Так Честертон видел проблему. Вместо того чтобы занимать большое место в пейзаже («раздался сильный шум, как будто Честертон упал на лист жести») своими медитативными стихами и полемикой, он заставлял себя действовать, чтобы коллеги-реакционеры смогли поучаствовать в некоем подобии движения. В данном случае, в качестве примера претворения парадокса на практике, мы можем исследовать организацию единственного из когда-либо нареченных им движений — «дистрибутизма». Эта схема более справедливого распределения существующей собственности обрела очертания в конце 1926 года, года классовых потрясений, года поражения всеобщей забастовки, мобилизации и демобилизации миллионов британских рабочих. Основателям «Лиги дистрибутистов» удалось собраться в одном из залов Стрэнда, но не сразу удалось принять решение о едином названии.
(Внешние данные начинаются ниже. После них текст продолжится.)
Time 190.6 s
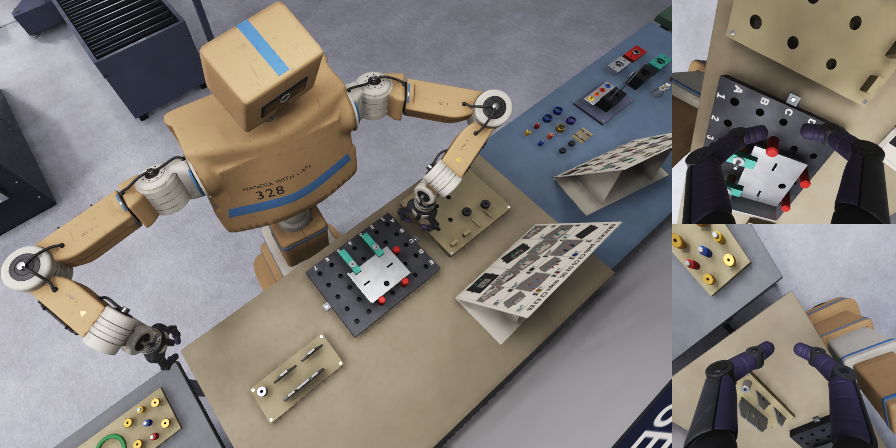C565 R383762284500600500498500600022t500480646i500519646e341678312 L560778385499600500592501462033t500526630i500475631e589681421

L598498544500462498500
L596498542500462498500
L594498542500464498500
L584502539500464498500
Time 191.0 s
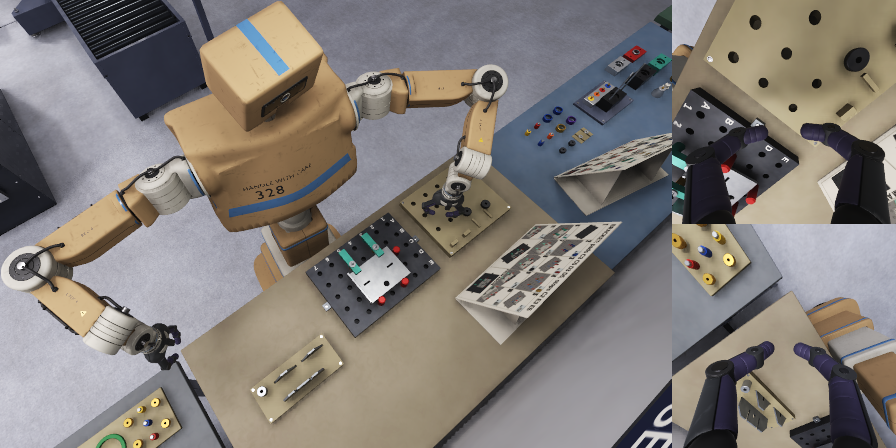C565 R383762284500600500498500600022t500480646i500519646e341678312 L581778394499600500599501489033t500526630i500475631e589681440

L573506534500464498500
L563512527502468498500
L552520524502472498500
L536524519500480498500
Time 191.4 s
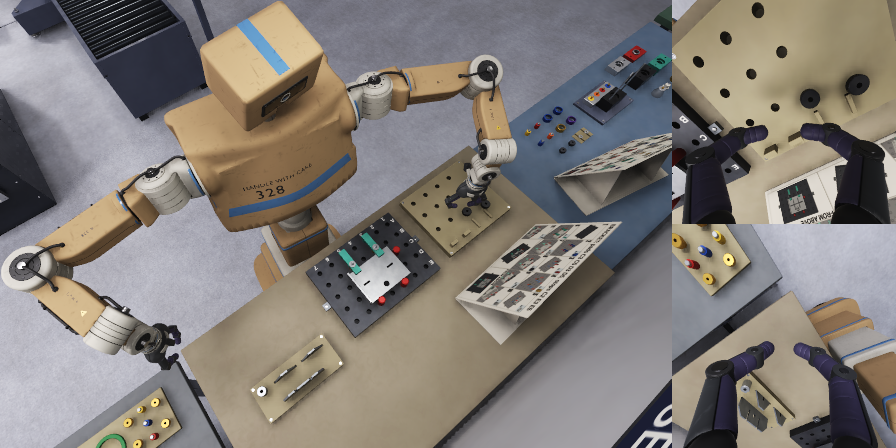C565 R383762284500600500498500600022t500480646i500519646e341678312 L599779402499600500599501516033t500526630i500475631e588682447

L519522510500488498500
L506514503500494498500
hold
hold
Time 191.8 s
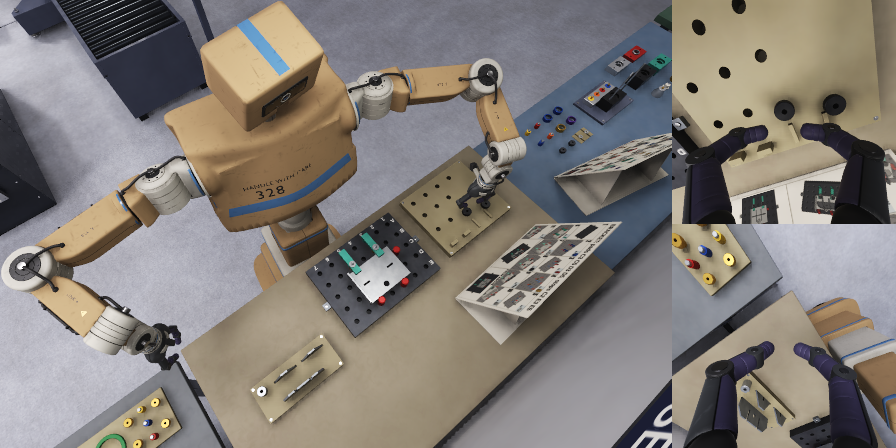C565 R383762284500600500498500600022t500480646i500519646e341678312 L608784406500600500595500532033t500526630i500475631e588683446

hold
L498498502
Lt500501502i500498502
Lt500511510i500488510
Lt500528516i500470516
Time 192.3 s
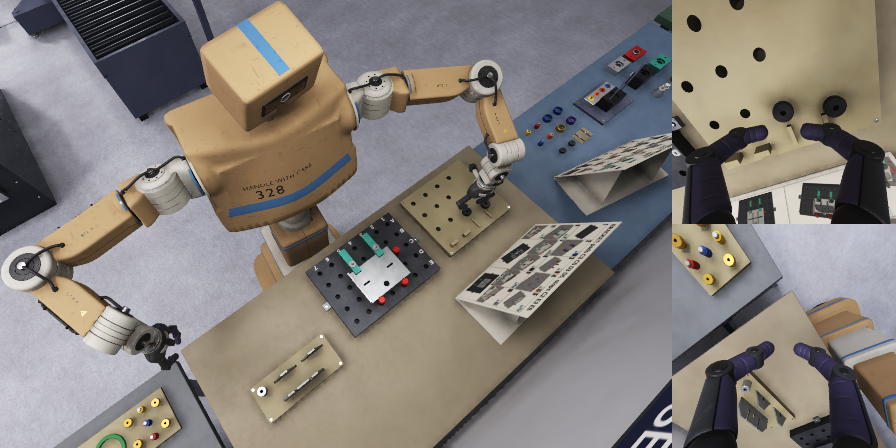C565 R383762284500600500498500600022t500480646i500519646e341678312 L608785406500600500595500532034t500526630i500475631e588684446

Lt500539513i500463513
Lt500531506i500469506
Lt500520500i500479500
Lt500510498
Одним из первых предложений было «Три акра и корова», на вкус Честертона больше подходившее пабу. Другим — «Лига маленьких людей», в котором при всем слезливом популизме сохранялось нечто сказочное. Впоследствии в целом договорились, что единственным подлинным разногласием остался вопрос о том, следует ли истинному дистрибутисту быть католиком.
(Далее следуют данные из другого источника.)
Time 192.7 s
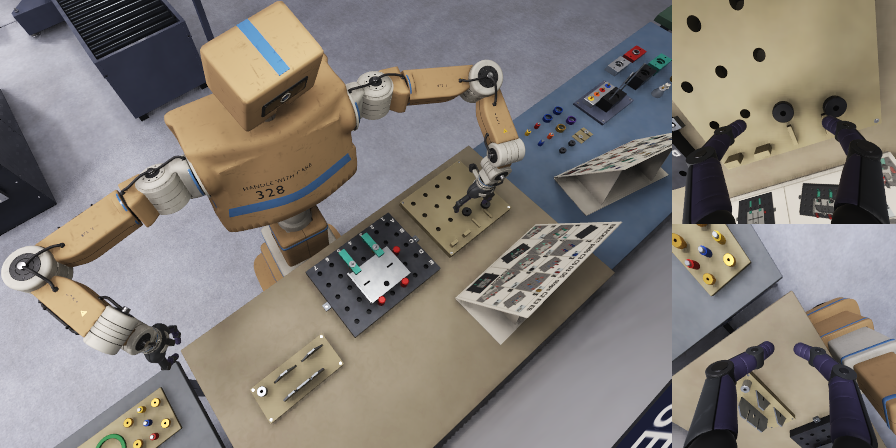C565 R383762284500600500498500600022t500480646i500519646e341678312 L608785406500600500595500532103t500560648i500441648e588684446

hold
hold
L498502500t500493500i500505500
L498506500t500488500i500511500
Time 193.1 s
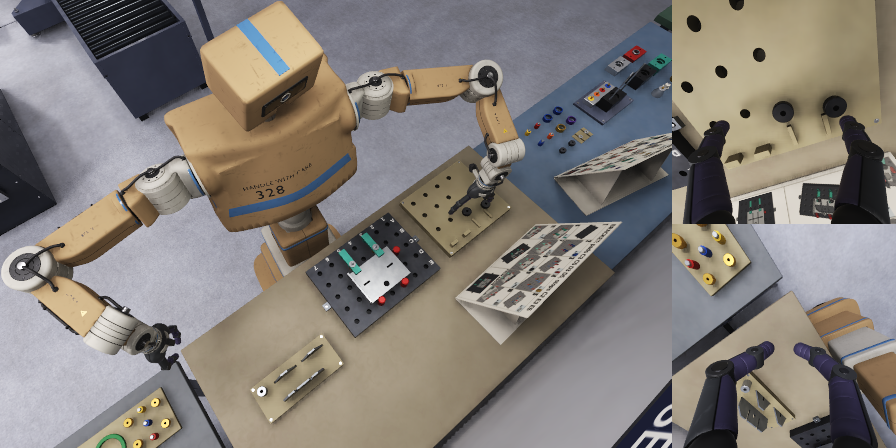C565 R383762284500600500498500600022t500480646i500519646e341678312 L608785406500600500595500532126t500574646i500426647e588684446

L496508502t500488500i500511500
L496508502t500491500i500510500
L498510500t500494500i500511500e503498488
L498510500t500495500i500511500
Сам Честертон приободрился от спуска этой утлой ладьи на воду, презрев тонкости теории и терминологии, поскольку в его сознании уже вырисовывалось главное. Спорами о машинах и капитале можно было пренебречь. Английский народ лишили прав собственности еще до прихода промышленной эры. Это явственно перекликается с такими строками «Молчаливого народа», как «Пылали Божьи харчевни, нагих и сирых приют: / Слуги Короны слопали все». Иными словами, протестантская революция была воровством, а не справедливым перераспределением. К честертоновскому буколическому консерватизму и представлению о необходимости некой революции для поддержания контрреволюции на плаву добавился рабочий альянс с римско-католическим консерватизмом. В конце 1920-х и начале 1930-х годов эта инициатива была воистину бесперспективна, чего Честертон не заметил, отправившись в Рим, встретившись с Муссолини и заявив, что хотя фашизм и можно критиковать за чудовищное лицемерие, ровно то же самое можно сказать и о либеральной демократии. Это демонстрирует изъеденную молью бахрому абсурдности, неизменно свисавшую с его богато задрапированных и театрально преподносимых политических размышлений.
Давайте испытаем на прочность еще несколько его парадоксов. Первый из них гласит, что утверждающие, будто поступают в «духе христианства», а не его внешних догматов, на деле подразумевают «некоторые слова и термины, такие слова, как Мир, Справедливость и Любовь, но понимают эти слова в смысле, абсолютно чуждом христианскому миру, блюдя букву и утрачивая дух». Тем самым Честертону вроде удалось реанимировать высокие идеалы веры, восстановив верхний и нижний регистр: всем нам хорошо известны приверженцы религии, не способные или не живущие по заветам своего вероисповедания. В этом нет ничего воистину парадоксального. Однако всякое решение немного походит на золотое правило: моральная строгость кредо задается самим человеком. И если самому Честертону всегда давался подвиг сохранения буквы и духа или подобные люди были ему известны, равно как и способные на время отделить букву от духа, ему было бы неплохо нам об этом поведать. (К сожалению, профессор Кер называет вышеизложенную попытку «одним из самых блестящих парадоксов Честертона».)
Искушаемый нижним регистром Честертон мог бы извлечь больше пользы из своей легкомысленной идеи о том, что в Книге Иова бог предстает «парадоксальным» атеистом, однако в сравнении с другими размышлениями над великим текстом это представляется тонким пустячком. От его американского тура осталась горстка того, что можно было бы назвать незначительными парадоксами или противоречиями (он начал демонстративно именовать себя «демократом» и «равным»), и важный упущенный шанс. К сожалению, Честертон счел Америку «большой политической… но незначительной религиозной идеей». Изложил он это так:
«Этот „индивидуализм в религии“ объяснял, почему американцы не были настоящими республиканцами в смысле, в котором каждый человек „непосредственно связан с общим делом или общим благом, непосредственнее, чем со своими хозяевами и патронами в частной жизни“: в Америке „индивидуум преуспел в торговле потому, что прежде преуспел в стяжании добродетели; то есть в спасении души“».